Faster Charset Decoding

Compact Strings
- Intrinsically fast
- Deep Dive: new String(bytes, US_ASCII)
Enter the InputStreamReader
Acknowledgements
Appendix: Internals of a C2 intrinsic

Recently I was doing some minor OpenJDK improvements around how we turn byte[]s into Strings - including removing the StringCoding.Result struct and reducing overhead of some legacy CharsetDecoders.

When experimenting in this area I stumbled upon a performance discrepancy: new String(bytes, charset) is often many times faster than creating the same String via an InputStreamReader, much more than seemed reasonable at first glance.

Analysing why and then optimizing as best I could led to some rather significant improvements.

TL;DR: Reusing a couple of intrinsic methods implemented to support JEP 254: Compact Strings, we were able to speed up ASCII-compatible CharsetDecoders by up to 10x on microbenchmarks. These optimizations should land in JDK 17.

Compact Strings

To understand what I did in depth we must trace the steps back a few years to the work to (re)introduce compact strings in JDK 9.

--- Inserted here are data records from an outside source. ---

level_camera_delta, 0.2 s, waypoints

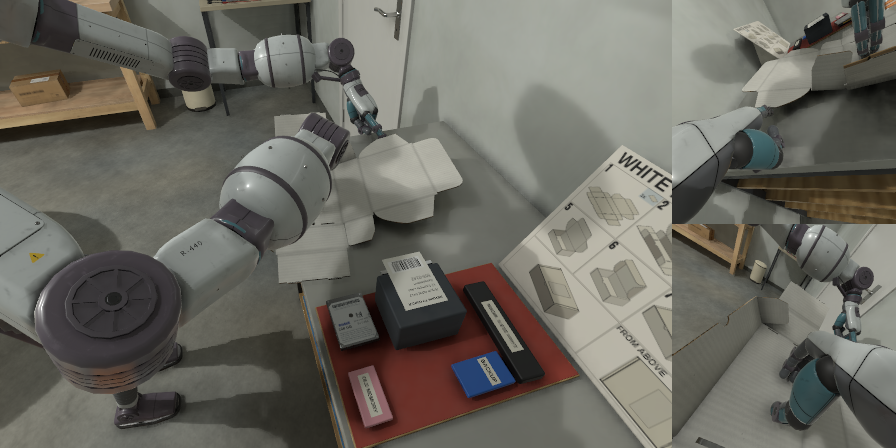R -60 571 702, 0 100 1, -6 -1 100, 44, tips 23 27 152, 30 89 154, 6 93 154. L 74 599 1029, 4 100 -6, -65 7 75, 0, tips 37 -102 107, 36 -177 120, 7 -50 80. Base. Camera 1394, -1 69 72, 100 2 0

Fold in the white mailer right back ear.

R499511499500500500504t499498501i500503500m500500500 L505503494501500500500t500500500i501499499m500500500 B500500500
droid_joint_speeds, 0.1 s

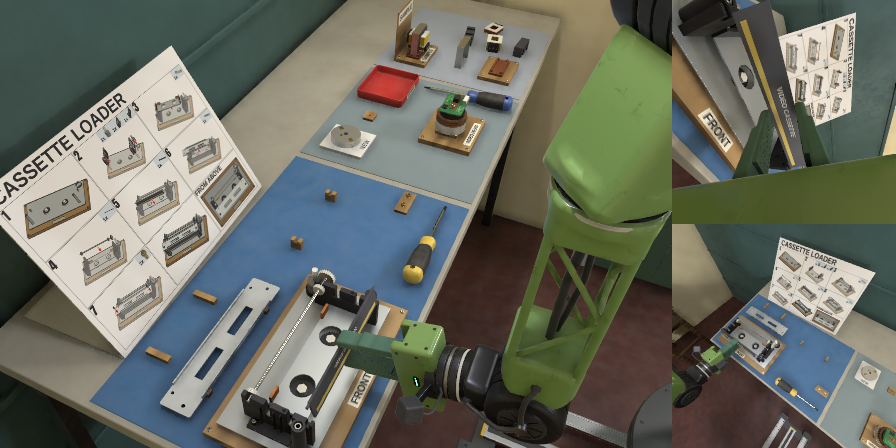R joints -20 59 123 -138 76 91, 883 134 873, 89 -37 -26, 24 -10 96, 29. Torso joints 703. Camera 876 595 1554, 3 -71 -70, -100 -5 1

In JDK 8 String store its contents in a char[], plain and simple. But chars in Java are a 16-bit primitive, whose values map (roughly) to UTF-16. In much software many - or most - strings use only the lowest 7 (ASCII) or 8 (ISO-8859-1) bits, so we’re wasting roughly a byte per stored character.

Yes, there are locales where many common code points require more than 8 or even 16 bits in UTF-16, but the experience is that there’s a large number of ASCII-only strings in applications in almost any locale. Storing these in a more compact form would bring considerable footprint savings, especially if it comes at no - or little - cost for those strings that still need two or more bytes per character.

Using a more space-efficient representation had been considered and implemented before. JDK 6 had -XX:+UseCompressedStrings which changed String to use either a byte[] or a char[] transparently. That implementation was dropped before I started working on the OpenJDK, but I’ve been told it was a maintenance nightmare, known to degrade performance a lot when running applications with a significant share of non-ASCII Strings.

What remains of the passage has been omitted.